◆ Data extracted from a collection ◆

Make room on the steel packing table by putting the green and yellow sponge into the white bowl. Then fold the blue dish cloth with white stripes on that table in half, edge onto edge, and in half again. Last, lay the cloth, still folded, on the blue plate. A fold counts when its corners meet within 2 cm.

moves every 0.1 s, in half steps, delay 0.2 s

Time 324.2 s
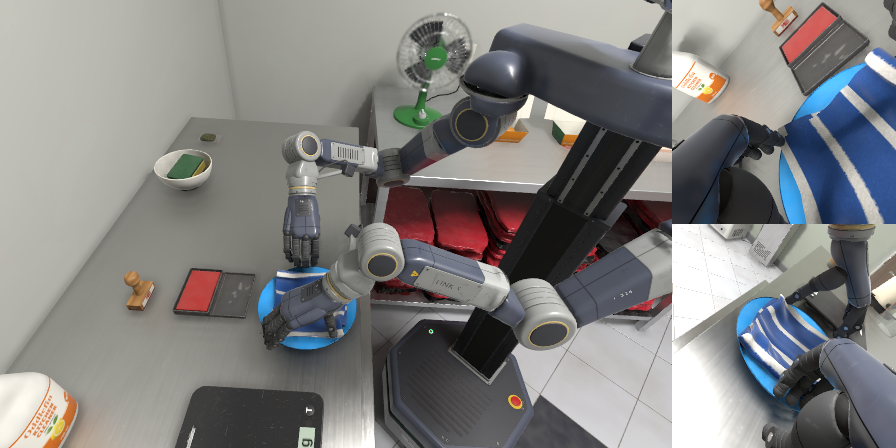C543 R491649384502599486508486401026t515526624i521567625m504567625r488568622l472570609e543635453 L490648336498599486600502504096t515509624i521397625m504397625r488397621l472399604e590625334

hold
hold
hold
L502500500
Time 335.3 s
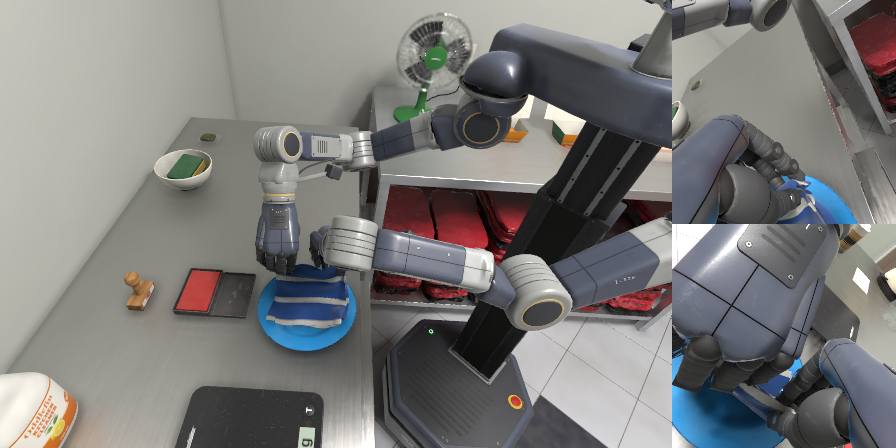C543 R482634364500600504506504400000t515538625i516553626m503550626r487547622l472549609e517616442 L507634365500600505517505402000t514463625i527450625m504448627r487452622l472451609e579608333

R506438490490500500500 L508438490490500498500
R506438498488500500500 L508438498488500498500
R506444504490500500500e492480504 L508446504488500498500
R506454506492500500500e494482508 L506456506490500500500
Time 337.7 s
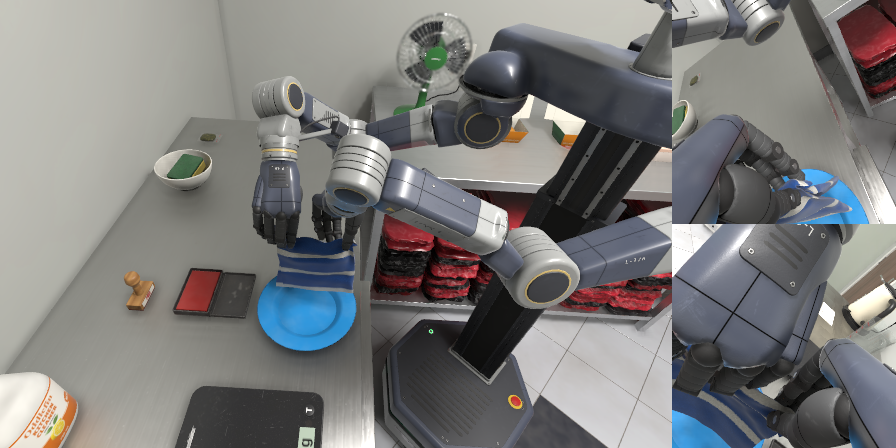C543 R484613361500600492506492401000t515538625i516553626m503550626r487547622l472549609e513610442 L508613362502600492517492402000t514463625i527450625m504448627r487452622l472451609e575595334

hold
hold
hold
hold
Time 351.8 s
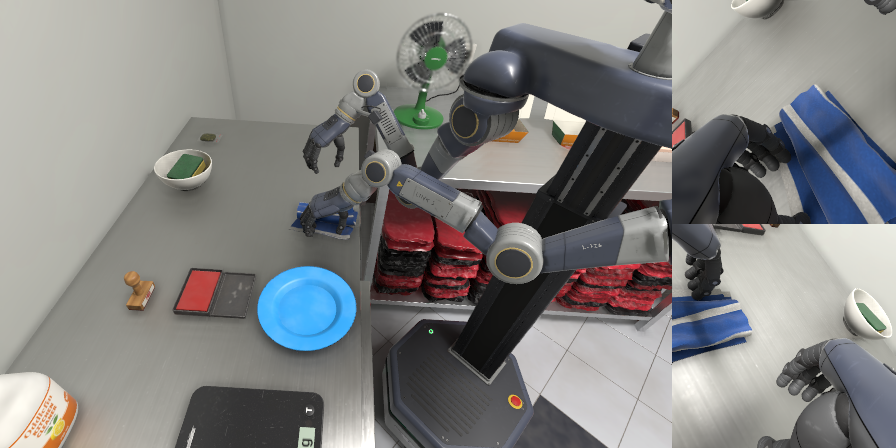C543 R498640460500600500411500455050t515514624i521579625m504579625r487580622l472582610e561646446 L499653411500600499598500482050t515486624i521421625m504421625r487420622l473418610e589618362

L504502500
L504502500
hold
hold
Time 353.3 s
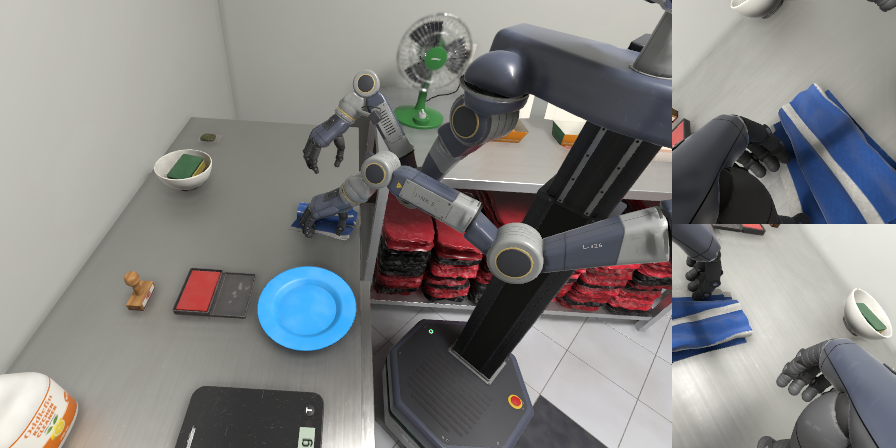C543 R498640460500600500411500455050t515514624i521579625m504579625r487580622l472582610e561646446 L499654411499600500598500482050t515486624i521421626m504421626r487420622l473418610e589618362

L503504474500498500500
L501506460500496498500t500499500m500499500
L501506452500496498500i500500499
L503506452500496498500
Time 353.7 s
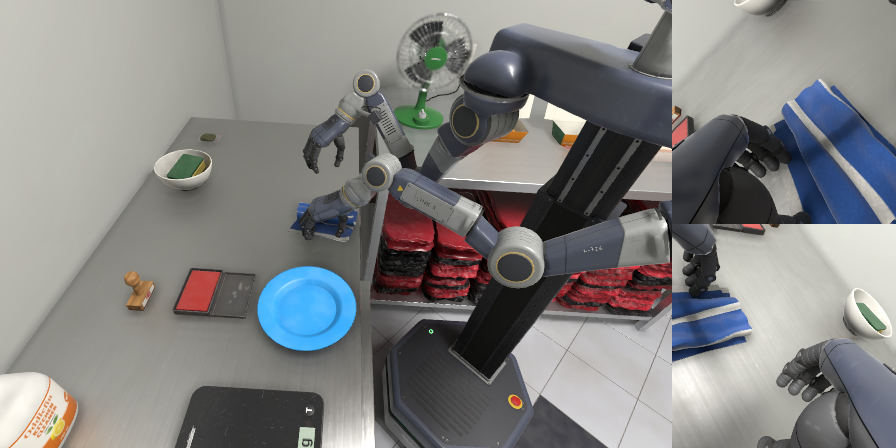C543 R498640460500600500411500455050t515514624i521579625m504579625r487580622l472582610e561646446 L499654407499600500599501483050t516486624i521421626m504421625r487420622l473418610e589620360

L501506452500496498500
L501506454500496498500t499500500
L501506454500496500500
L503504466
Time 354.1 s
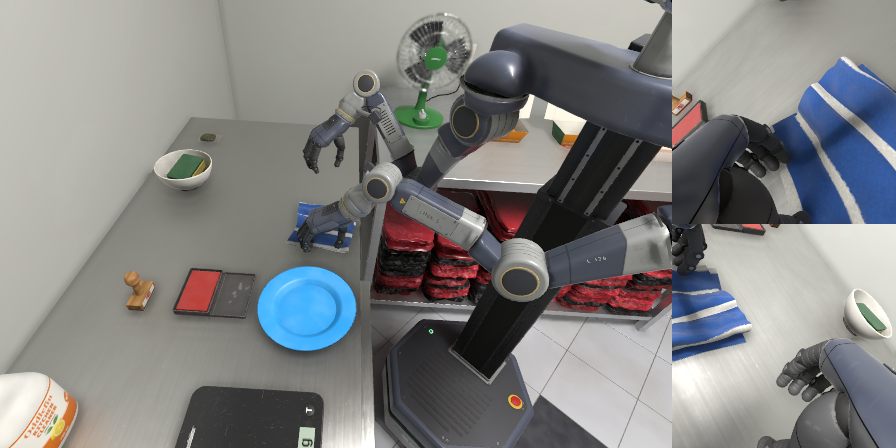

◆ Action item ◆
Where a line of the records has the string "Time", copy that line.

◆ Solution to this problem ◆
Time 324.2 s
Time 335.3 s
Time 337.7 s
Time 351.8 s
Time 353.3 s
Time 353.7 s
Time 354.1 s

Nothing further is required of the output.